Adhesives ideal for ophthalmic use would have the following properties:
Eye-specific Options
Polymer chemist Dr. Mark Grinstaff and I were fortunate to have the opportunity, via an NIH grant, to study some novel tissue adhesives that could be used specifically for ophthalmic applications. We looked at molecules called biodendrimers, which are very different from linear polymers like cyanoacrylate in terms of their shape, viscosity, solubility and reactivity. The biodendrimer adhesive was very effective as a wound sealant, which led to the development of a product called OcuSeal (Beaver-Visitec International) that is approved for use in Europe but not currently available in the United States.

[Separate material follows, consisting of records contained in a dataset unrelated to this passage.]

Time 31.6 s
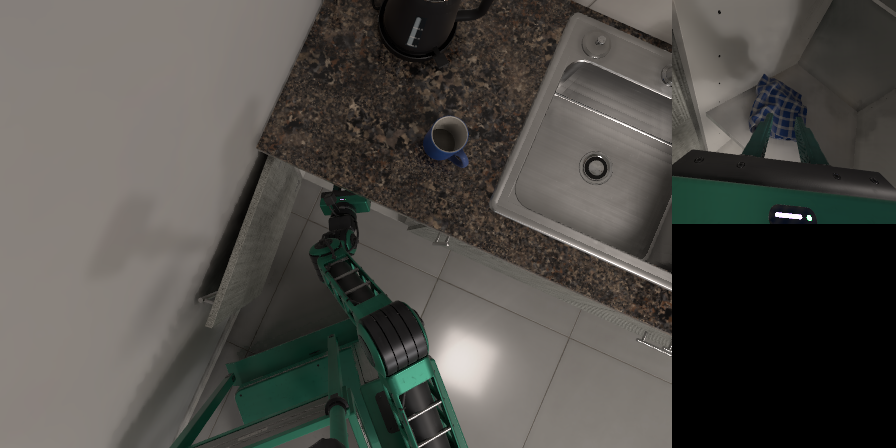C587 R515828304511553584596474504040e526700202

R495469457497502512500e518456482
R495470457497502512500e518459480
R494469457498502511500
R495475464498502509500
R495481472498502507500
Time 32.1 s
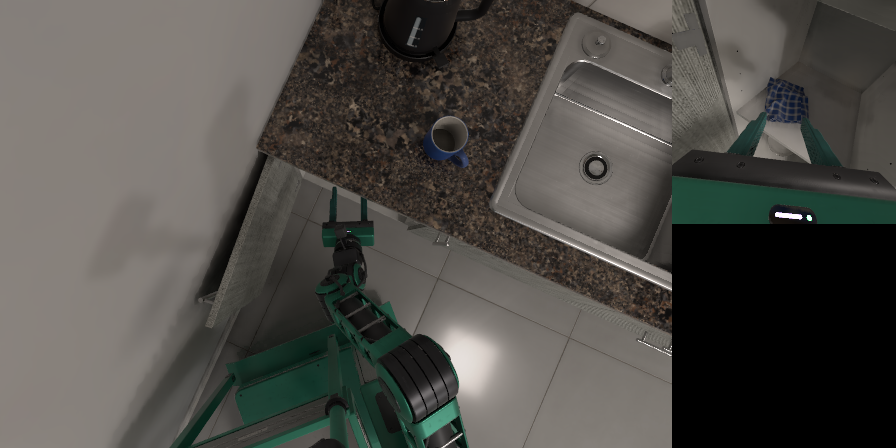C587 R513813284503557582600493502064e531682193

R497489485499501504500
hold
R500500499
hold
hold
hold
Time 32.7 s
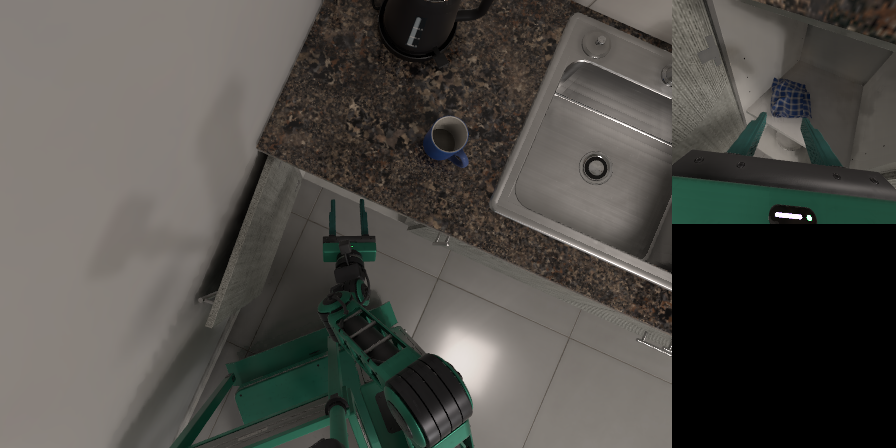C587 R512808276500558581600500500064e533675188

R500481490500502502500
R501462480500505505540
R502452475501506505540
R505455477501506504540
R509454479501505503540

We’ve finally reached an important step in the United States, however, with the ReSure Sealant (Ocular Therapeutix, Inc.), the first FDA-approved tissue sealant for ophthalmic use. ReSure Sealant is indicated for the intraoperative management of clear corneal incisions (CCIs) (up to 3.5 mm) with a demonstrated wound leak, for which a temporary dry surface can be achieved, in order to prevent postoperative fluid egress from such incisions following cataract surgery with IOL placement in adults. A synthetic hydrogel that contains a blue visualization aid to assist in application, ReSure serves as a soft and lubricious surface barrier. It gently sloughs off in the tears during corneal re-epithelialization, and hydrolysis occurs within approximately 7 days.

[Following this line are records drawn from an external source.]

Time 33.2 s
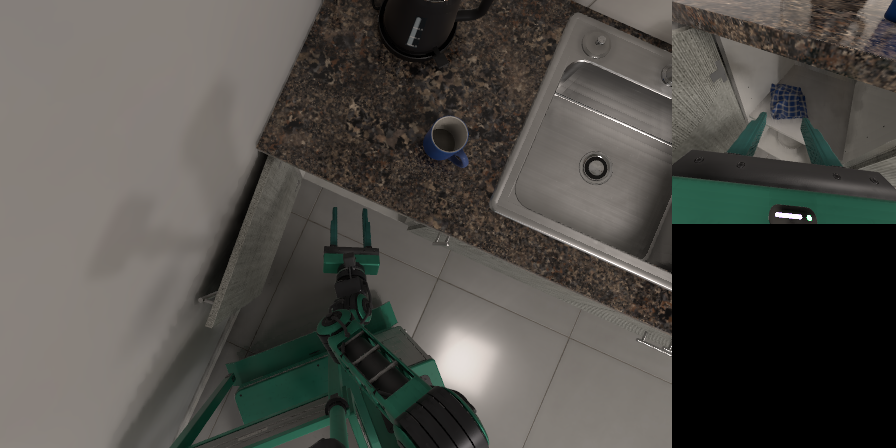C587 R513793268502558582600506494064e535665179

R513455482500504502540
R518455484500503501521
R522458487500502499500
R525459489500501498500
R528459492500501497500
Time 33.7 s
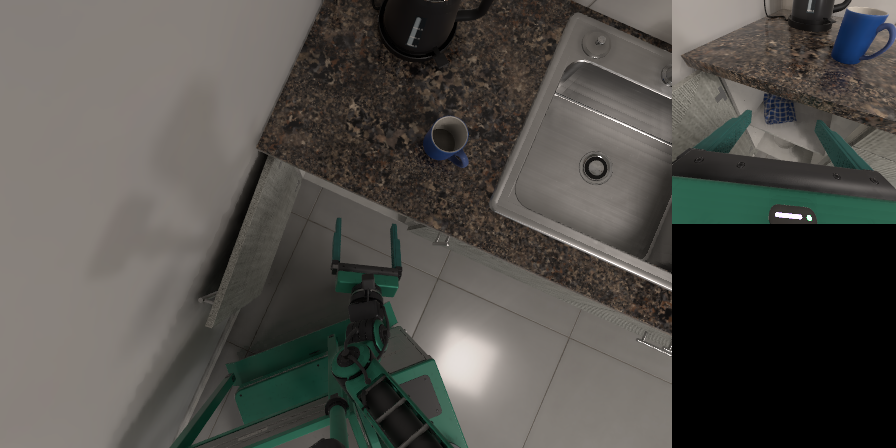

The pivotal trial that led to its approval by the FDA was robust, involving nearly 500 eyes undergoing clear corneal cataract surgery that were randomized to suture or sealant. Following cataract surgery with IOL implantation, 50% of the incisions leaked spontaneously.4 Those that did not were challenged using an Ocular Force Gauge (OFG). Patients were randomized into the study if a leak was observed with < 1.0 oz. of force. If no leak was observed, the patient was considered a screen failure. After application of ReSure or suture, the CCIs were challenged again with the OFG. If a leak was detected, the patient was a primary endpoint failure. Subjects were evaluated at 1 hour, and at 1, 3, 7, 14, 21 and 28 days after surgery. The primary endpoint was the proportion of eyes with wound leakage within the first 7 days of surgery. ReSure Sealant was superior to sutures, preventing wound leak in 95.9% of cases while sutures prevented wound leak in 65.9% of cases (Figure 1). In addition, there were significantly fewer device-related adverse events in the sealant group than in the suture group, 1.6% vs. 30.6%. No safety concerns were reported. Patients were comfortable overall, and 94.1% of the sealant cases were rated “easy” or “very easy” by the surgeons participating in the trial.4
FIGURE 1. In the clinical trial that led to its approval by the FDA, ReSure Sealant was superior to sutures for preventing wound leak following clear corneal cataract surgery.
Myriad of Potential Uses
The area of ophthalmic adhesives will continue to be an exciting one to watch. As the number of approved indications increases, not only cataract surgeons but also cornea, refractive, glaucoma, retina and oculoplastic surgeons will be able to benefit from the added protections these devices provide.
References
1. Mifflin MD, Kinard, K, Neuffer MC. Comparison of stromal hydration techniques for clear corneal cataract incisions: conventional hydration versus anterior stromal pocket hydration. J Cataract Refract Surg. 2012; 38(6):933-937.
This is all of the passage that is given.